European ministers are to gather in Paris for security talks over the weekend following last week’s “targeted and premeditated” attack on a high-speed train that was foiled by passengers, it was announced yesterday.
The meeting “will ... look at very concrete proposals,” French Minister of the Interior Bernard Cazeneuve said, just hours after French prosecutors charged 25-year-old Moroccan Ayoub El Khazzani over the attack.
El Khazzani boarded a high-speed train in Brussels on Friday last week armed with a Kalashnikov rifle and 270 rounds of ammunition, as well as a Luger pistol, a bottle of gasoline and a box-cutter.
Photo: AP
He walked out of a toilet cubicle with the weapons, but was stopped by several people, including two off-duty US servicemen, their friend and a 62-year-old British consultant, who have since been given France’s top honour, the Legion d’Honneur.
Saturday’s meeting is to see ministers from Germany, Britain, Italy, Spain, Belgium, Luxembourg, the Netherlands and Switzerland, as well as France come together.
Khazzani was questioned for four days before being taken barefoot, handcuffed and with a mask over his eyes to a Paris courthouse to be charged on Tuesday.
His lawyer, Mani Ayadi, slammed Khazzani’s treatment as “outrageous and disgraceful,” saying he should not have been left barefoot, but prosecutors said the suspect refused to wear shoes.
Khazzani claims that he was homeless and had stumbled upon the weapons stash in a Brussels park, which he intended to use to rob first-class passengers in the Amsterdam-Paris train.
However, Paris prosecutor Francois Molins said the claim was “barely credible,” giving a raft of evidence for why Khazzani was being probed for “attempted murder” as part of a “targeted and premeditated” terrorist plot.
Khazzani bought his first-class ticket on the day of the attack at Midi train station in Brussels, paying 149 euros (US$170) in cash — discrediting his claim that he was penniless.
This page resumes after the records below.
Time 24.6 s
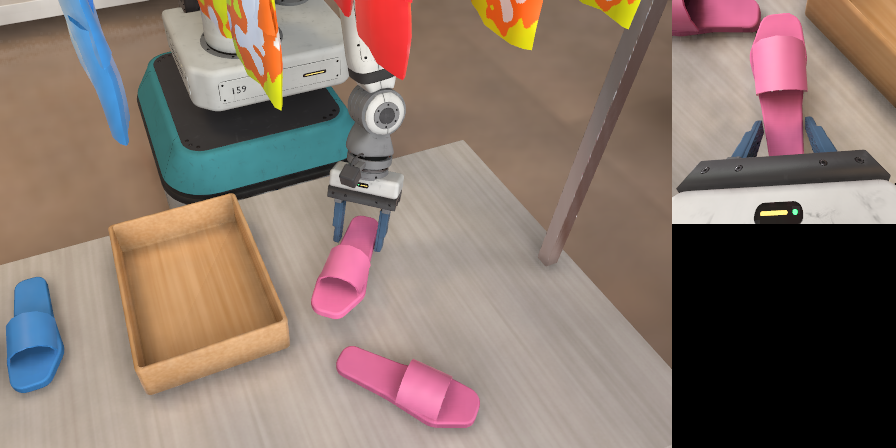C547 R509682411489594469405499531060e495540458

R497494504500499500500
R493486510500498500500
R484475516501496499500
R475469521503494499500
The ticket seller asked if he wanted to travel earlier, on a less-crowded train, but he refused.
Khazzani also traveled to Turkey and back in May and June, creating suspicion he may have spent time in Syria.
In other developments, the city of Sacramento, California, said it is planning a parade for the three Americans hailed as heros in the train drama, who grew up in the area.
Anthony Sadler, 23, returned to California on Tuesday, walking off a commercial plane at Sacramento International Airport accompanied by his parents. The family landed in Sacramento after taking a private jet to Portland, Oregon, after Columbia Sportswear chief executive Timothy Boyle had made the jet available to fly the young men’s mothers to France over the weekend.
Sadler’s friends, US Air Force airman Spencer Stone, 23, and Oregon National Guardsman Alek Skarlatos, 22, were still at a US military base in Germany, where Stone is undergoing treatment for injuries he received during the incident.